Awesome. Let's talk about one of your assets at the moment. So you mentioned earlier you're building an asset right now. Is it a one in Scotland? If you could talk through what you're building, and how that works, and how you found building your first asset, and what you've learned, that'd be awesome.
Yeah, so the first one is actually in Oldham, so near Manchester. So that's a 20 megawatt one-hour duration project.
It's on an industrial site.
It's actually--
so we're kind of steep learning curve, right? So first thing when you go into it, you speak to a number of developers. We found this site had a really sort of attractive grid connection, and date, and also cost. And so we moved forward with that.
Then obviously, we start on unpeeling.
You know, what's actually going on with the land, with the planning permission. The one that we've got initially is actually in an energy barn or a warehouse. So that has its own challenges, as well.
So we've learned everything along the way of doing that. And I think, yeah, it's been a really important learning curve for us to be on.
Again, I think the really important thing for us has been, let's move quickly on this. Obviously in a low-risk manner, but for that first project, I think we could have spent a lot longer going around every single site that was available. And we ultimately end up with a much shorter list, and we just went for something that we could work on soon.
Because developing the actual understanding of how batteries work, how construction works, how planning permission works was so important, and it's--
even for members in the team who have worked in batteries, but potentially at optimizers or developers, actually doing a full project from end to end is new.
[INTERPOSING VOICES]
Yeah, a really good experience. We've learned a lot from that. It's all on track commissioning, so I say right now publicly.
Someone's going to walk past and put a no on the window.
Yeah, exactly. But yeah, all on track for commissioning in Q2 of this year. So we're really excited with the progress on that.
So we have first field battery on the [INAUDIBLE]
leaderboard, as well, soon. Very excited about that.
Yeah, exactly. Well, yeah, until--
you know, and then we've got to see the performance.
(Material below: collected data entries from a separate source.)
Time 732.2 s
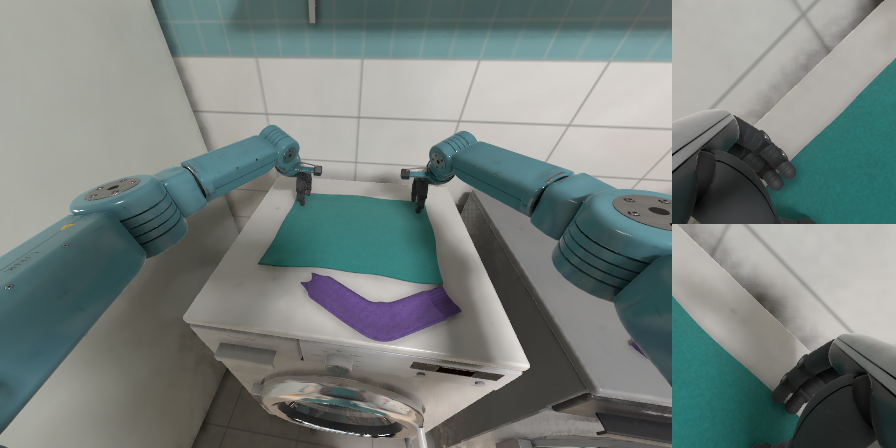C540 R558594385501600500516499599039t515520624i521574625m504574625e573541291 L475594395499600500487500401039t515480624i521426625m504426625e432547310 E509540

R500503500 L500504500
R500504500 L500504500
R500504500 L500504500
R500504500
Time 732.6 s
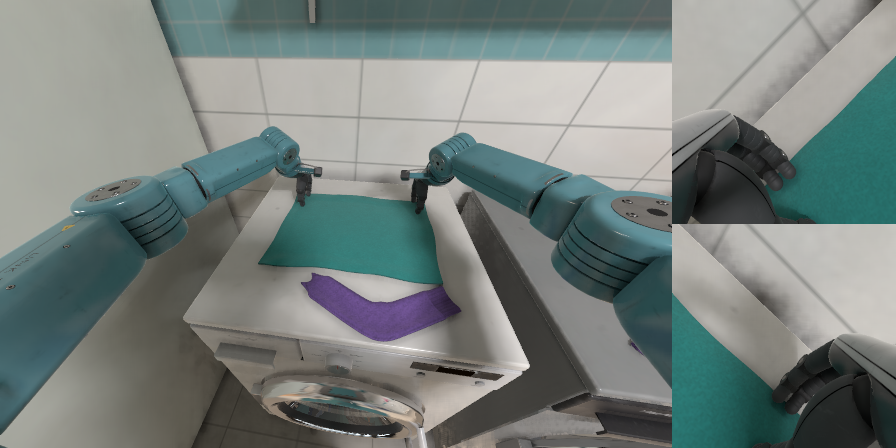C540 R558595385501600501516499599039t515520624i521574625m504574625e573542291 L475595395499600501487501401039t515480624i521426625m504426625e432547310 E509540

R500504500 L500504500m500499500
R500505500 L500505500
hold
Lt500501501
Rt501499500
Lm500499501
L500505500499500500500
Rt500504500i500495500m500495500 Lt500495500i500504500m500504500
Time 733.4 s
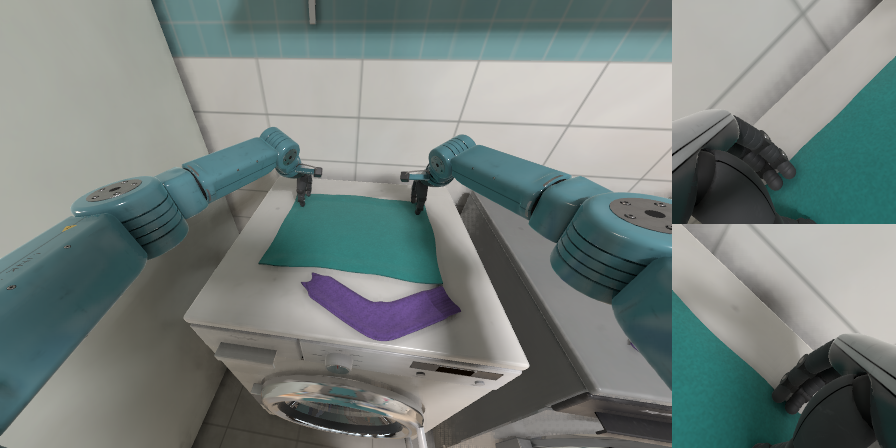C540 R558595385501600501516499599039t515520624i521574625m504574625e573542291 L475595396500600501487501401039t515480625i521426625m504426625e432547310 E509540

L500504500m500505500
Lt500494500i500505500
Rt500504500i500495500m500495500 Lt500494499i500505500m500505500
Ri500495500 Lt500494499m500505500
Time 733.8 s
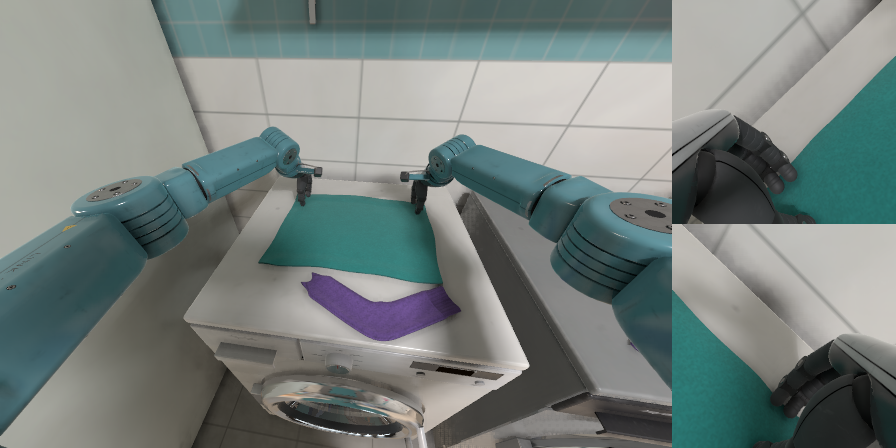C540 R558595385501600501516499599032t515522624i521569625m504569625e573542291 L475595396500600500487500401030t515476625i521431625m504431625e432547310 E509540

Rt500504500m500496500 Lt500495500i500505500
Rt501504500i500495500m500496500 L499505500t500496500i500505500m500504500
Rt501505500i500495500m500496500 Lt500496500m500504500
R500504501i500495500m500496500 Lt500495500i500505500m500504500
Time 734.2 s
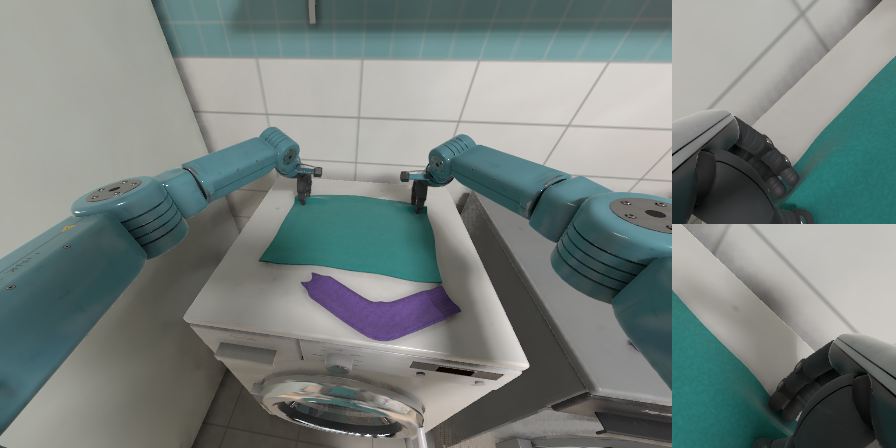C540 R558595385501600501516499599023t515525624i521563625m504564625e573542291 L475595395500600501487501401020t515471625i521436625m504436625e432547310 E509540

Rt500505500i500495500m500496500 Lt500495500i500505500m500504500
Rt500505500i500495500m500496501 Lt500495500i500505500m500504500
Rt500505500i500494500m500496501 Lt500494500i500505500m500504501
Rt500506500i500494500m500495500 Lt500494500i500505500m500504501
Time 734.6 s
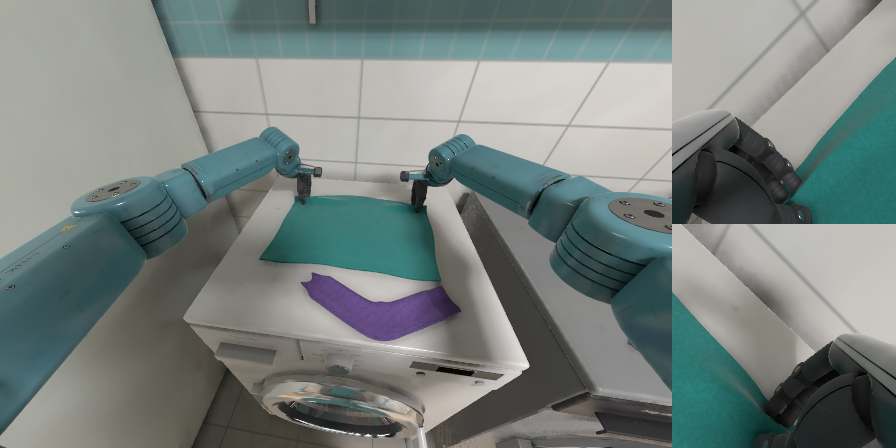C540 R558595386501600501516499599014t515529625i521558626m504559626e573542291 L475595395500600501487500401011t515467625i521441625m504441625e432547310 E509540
So yeah, it's all very public now, how that performs, which is what you guys do so well. So yeah, I think that's really exciting with the progress that we've made there.
Behind that, we've got two more projects that we would publicly announce that we've acquired. So there's one in Gerrard's Cross, so towards the west of London.
Oh I used to live in Beaconsfield, so that would have been in my backyard, and I would have voted for it.
Yeah. And yeah, Beaconsfield, they've got a nice model village there.
Oh, they got a lovely model village. Yeah, yeah.
So yeah, that's the next one. And again, that will probably be a one hour duration battery with connection and energization due in Q1, '23.
And then we've got our sort of largest one so far is a 50 megawatt, and likely to be two hour duration. It's a 50 megawatt, 100 megawatt hour project up in the north of Scotland.
QUENTIN SCRIMSHIRE: Wow, big projects.
Yeah.
And again, that location, it suits itself better for longer duration. It's an area of constraint, so a lot of the wind farms there and the substation that goes into a lot of the wind farms get constrained. So I think that could be quite an attractive place to do a longer duration asset.
Awesome. And you mentioned, so not shopping around too much for--
obviously, you've found some sites you're comfortable with, and they meet your risk profile. But so we did some analysis that pretty much it's like the Bitcoin story, right? Anyone who bought Bitcoin and didn't sell up until a certain point was always in the money, and it's the same with batteries. If you go back to 2016 when the first asset started being built, pretty much all of them have outperformed what we estimate the business case was apart from a brief blip where FFR hit 5 pounds in 2017 and 2018 for a bit.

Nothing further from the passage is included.